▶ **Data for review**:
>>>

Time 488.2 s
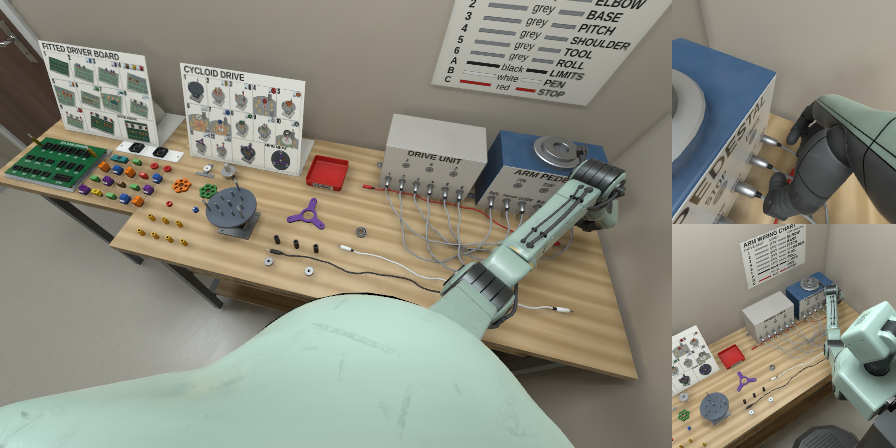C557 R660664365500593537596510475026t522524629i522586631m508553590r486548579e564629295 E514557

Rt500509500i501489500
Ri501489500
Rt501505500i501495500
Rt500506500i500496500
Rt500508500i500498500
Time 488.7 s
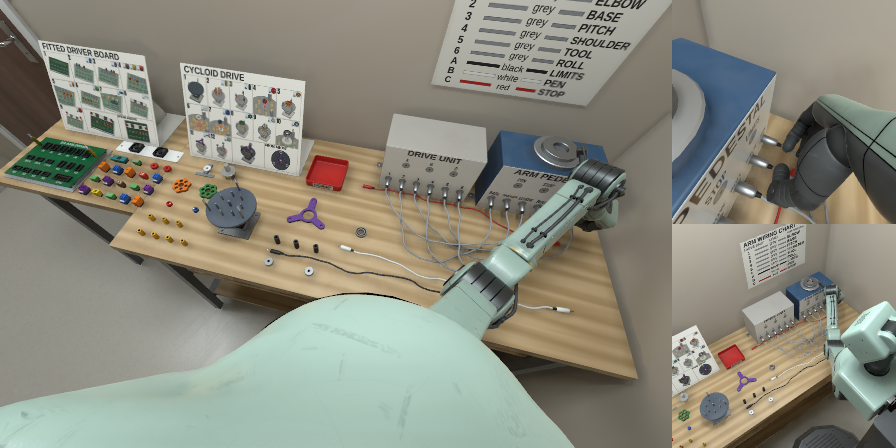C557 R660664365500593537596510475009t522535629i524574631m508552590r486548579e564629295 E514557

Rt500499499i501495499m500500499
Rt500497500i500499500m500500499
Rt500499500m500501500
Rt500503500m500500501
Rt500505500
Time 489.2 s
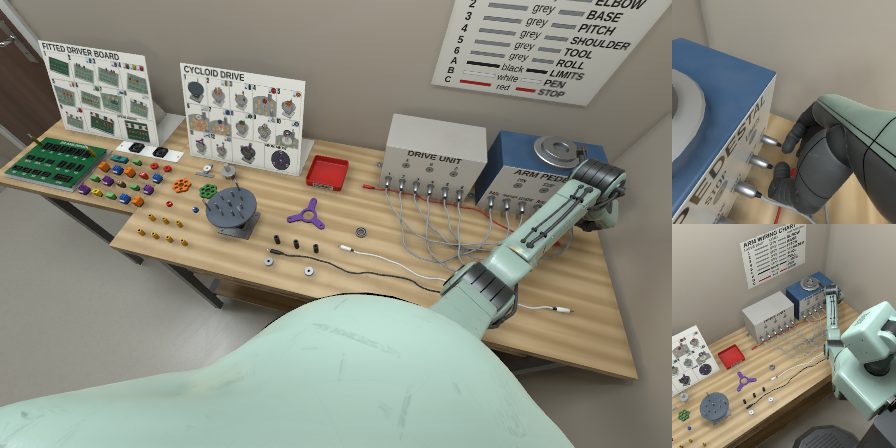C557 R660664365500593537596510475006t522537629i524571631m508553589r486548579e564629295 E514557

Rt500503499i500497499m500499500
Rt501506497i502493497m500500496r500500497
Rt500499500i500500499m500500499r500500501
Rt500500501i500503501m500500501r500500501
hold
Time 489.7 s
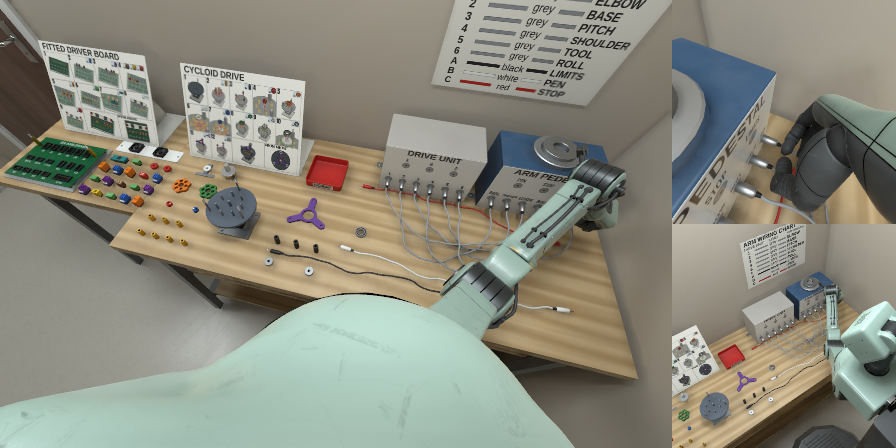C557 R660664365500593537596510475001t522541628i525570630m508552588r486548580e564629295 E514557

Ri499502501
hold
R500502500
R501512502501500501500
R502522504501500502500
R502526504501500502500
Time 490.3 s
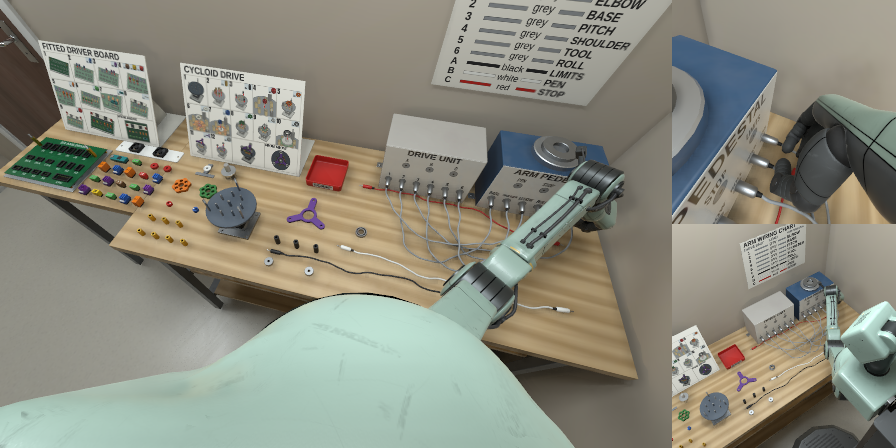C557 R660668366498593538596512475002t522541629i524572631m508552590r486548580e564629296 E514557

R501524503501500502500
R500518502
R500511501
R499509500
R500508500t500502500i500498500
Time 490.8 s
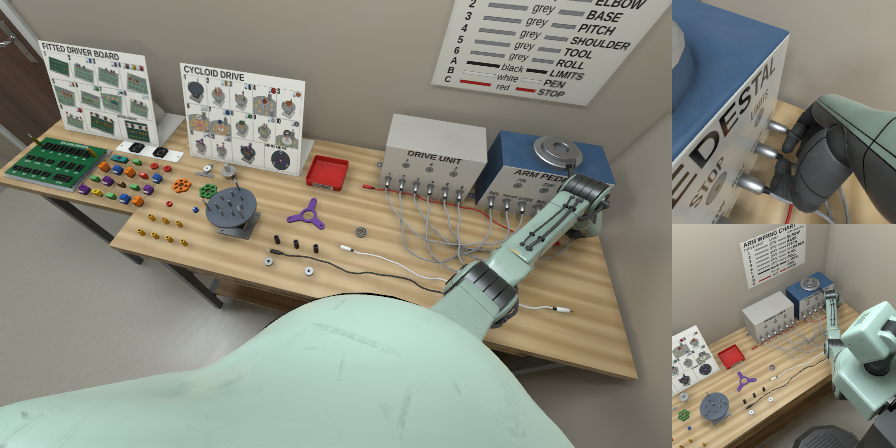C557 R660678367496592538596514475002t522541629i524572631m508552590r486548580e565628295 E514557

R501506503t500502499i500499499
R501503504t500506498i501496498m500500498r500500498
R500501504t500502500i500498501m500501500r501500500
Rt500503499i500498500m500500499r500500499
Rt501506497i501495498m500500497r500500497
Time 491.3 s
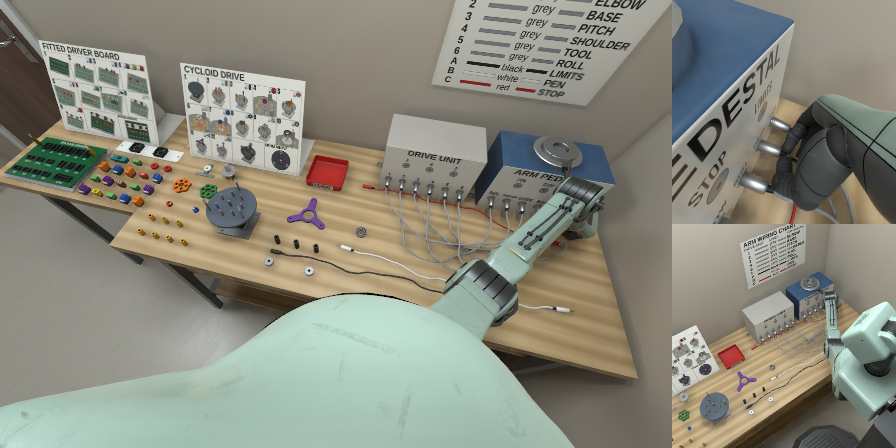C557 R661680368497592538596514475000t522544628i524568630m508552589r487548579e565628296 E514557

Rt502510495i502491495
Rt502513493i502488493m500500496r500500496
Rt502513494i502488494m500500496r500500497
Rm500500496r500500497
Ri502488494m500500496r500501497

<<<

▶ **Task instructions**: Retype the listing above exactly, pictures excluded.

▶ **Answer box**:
Time 488.2 s
C557 R660664365500593537596510475026t522524629i522586631m508553590r486548579e564629295 E514557

Rt500509500i501489500
Ri501489500
Rt501505500i501495500
Rt500506500i500496500
Rt500508500i500498500
Time 488.7 s
C557 R660664365500593537596510475009t522535629i524574631m508552590r486548579e564629295 E514557

Rt500499499i501495499m500500499
Rt500497500i500499500m500500499
Rt500499500m500501500
Rt500503500m500500501
Rt500505500
Time 489.2 s
C557 R660664365500593537596510475006t522537629i524571631m508553589r486548579e564629295 E514557

Rt500503499i500497499m500499500
Rt501506497i502493497m500500496r500500497
Rt500499500i500500499m500500499r500500501
Rt500500501i500503501m500500501r500500501
hold
Time 489.7 s
C557 R660664365500593537596510475001t522541628i525570630m508552588r486548580e564629295 E514557

Ri499502501
hold
R500502500
R501512502501500501500
R502522504501500502500
R502526504501500502500
Time 490.3 s
C557 R660668366498593538596512475002t522541629i524572631m508552590r486548580e564629296 E514557

R501524503501500502500
R500518502
R500511501
R499509500
R500508500t500502500i500498500
Time 490.8 s
C557 R660678367496592538596514475002t522541629i524572631m508552590r486548580e565628295 E514557

R501506503t500502499i500499499
R501503504t500506498i501496498m500500498r500500498
R500501504t500502500i500498501m500501500r501500500
Rt500503499i500498500m500500499r500500499
Rt501506497i501495498m500500497r500500497
Time 491.3 s
C557 R661680368497592538596514475000t522544628i524568630m508552589r487548579e565628296 E514557

Rt502510495i502491495
Rt502513493i502488493m500500496r500500496
Rt502513494i502488494m500500496r500500497
Rm500500496r500500497
Ri502488494m500500496r500501497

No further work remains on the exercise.